研究実績の概要 |
2022年度は、アメリカのジャズ文学作品の研究を進めた。その成果の一部を論文とし、"African American Migration Narratives of the Harlem Renaissance: Jazz as Symbol of Racial Uplift, 'Low-down' Migrants, and Black Feminism" というタイトルで、アメリカ学会の学会誌であるThe Japanese Journal of American Studiesに投稿した。本論文では、1920年代のハーレム・ルネサンス期におけるアフリカ系アメリカ人知識人や作家たち(Alain Locke, Langston Hughes, Sterling Brown, Nella Larsen, Zora Neale Hurston)が、それぞれに異なる階級およびジェンダーの意識とともにジャズを描き出していることを論じた。
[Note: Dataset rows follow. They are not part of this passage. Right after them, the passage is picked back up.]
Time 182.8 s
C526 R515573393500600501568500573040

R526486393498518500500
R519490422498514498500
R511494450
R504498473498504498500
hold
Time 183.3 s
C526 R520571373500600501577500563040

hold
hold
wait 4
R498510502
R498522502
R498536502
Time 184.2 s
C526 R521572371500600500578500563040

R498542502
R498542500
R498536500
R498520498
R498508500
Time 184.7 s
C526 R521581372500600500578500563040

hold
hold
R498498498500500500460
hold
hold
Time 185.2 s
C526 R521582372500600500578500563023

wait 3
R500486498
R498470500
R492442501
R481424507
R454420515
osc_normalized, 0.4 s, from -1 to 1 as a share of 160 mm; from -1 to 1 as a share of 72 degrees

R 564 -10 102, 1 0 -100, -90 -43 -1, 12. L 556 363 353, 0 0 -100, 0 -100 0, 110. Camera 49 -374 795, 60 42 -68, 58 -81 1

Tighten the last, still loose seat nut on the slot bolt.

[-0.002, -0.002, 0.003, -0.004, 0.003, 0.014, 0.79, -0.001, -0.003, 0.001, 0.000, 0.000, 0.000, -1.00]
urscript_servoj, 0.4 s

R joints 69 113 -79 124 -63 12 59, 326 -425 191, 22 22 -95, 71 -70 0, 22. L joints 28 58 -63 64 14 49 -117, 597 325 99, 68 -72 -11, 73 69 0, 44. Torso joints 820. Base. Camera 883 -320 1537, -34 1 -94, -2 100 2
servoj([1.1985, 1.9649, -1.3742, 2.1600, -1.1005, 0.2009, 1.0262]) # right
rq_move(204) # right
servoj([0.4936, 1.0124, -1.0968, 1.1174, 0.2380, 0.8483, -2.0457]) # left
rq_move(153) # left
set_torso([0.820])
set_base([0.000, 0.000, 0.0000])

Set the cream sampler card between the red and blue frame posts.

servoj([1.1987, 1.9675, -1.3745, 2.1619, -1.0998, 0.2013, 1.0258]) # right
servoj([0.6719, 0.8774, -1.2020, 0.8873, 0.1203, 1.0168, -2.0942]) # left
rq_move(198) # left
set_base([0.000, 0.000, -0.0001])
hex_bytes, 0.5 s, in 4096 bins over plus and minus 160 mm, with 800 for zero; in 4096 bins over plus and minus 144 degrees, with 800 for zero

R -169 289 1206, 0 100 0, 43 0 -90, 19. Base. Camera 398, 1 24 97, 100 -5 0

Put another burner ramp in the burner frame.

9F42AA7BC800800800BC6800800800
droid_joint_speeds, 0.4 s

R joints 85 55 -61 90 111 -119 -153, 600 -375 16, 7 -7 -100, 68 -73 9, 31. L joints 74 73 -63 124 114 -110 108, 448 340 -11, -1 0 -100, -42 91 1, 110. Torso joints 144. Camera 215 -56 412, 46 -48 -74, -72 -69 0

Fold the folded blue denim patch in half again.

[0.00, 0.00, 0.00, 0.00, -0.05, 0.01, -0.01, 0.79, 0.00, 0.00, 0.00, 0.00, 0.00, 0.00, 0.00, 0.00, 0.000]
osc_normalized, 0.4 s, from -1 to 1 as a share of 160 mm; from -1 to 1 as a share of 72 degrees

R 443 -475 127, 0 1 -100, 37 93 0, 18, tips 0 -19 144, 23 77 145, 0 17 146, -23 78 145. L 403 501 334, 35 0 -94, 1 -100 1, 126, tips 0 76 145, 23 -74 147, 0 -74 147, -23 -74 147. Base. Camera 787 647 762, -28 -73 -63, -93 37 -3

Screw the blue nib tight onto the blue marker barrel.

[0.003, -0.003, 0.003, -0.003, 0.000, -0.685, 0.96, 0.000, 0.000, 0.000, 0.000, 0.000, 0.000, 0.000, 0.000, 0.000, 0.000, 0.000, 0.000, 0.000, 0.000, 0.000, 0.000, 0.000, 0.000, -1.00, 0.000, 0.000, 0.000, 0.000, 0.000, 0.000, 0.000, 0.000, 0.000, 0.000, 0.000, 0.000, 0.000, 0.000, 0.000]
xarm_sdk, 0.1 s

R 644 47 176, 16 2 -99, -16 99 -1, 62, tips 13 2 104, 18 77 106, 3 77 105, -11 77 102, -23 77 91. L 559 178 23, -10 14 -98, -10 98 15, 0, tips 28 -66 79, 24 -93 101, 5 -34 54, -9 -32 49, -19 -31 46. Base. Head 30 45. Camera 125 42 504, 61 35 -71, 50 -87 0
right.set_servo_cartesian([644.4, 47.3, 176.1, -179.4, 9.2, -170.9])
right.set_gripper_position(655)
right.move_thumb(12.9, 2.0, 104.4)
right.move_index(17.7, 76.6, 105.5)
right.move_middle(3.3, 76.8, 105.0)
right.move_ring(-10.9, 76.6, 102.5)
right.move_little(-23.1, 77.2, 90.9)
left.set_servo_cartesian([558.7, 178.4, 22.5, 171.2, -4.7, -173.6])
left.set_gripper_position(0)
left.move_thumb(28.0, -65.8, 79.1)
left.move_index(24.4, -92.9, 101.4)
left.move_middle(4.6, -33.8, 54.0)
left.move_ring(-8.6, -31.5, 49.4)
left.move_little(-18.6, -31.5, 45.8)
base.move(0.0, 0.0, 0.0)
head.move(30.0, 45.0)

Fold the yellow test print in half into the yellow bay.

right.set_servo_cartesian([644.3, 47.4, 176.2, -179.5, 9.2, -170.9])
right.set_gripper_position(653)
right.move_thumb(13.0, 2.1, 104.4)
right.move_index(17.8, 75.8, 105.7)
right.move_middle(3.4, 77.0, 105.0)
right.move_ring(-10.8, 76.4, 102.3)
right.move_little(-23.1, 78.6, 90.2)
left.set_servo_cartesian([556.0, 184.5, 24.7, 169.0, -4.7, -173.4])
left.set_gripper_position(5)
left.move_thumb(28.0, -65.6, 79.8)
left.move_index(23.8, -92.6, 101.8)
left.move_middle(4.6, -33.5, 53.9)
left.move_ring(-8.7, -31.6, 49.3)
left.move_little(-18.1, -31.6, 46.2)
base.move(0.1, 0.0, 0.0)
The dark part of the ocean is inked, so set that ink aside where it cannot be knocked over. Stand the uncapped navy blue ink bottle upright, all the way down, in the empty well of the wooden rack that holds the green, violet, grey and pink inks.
『「いま」を考えるアメリカ史』では、ポピュラー・ミュージック歌手であるテイラー・スウィフトについて、メディアおよびフェミニズムの観点から分析する章を執筆する機会をいただいた。章を執筆することで、ジャズとフェミニズムの問題についてより深く考える機会を得ることができた。
学会誌への論文投稿に加え、2022年度は文芸誌『文學界』11月号に「ジャズとアフリカ系アメリカ人文学」という論考を掲載していただいた。本論考では、1920年代から50年代までのアフリカ系アメリカ人によるジャズ文学の系譜をまとめるとともに、黒人女性作家によるジャズ文学の特色についても紹介した。さらに『文學界』では、ジャズ歌手のビリー・ホリデイが登場する短篇、ジュエル・ゴメスによる「ドント・エクスプレイン」(岸本佐知子さんによるご翻訳)の作品解説を執筆する機会もいただいた。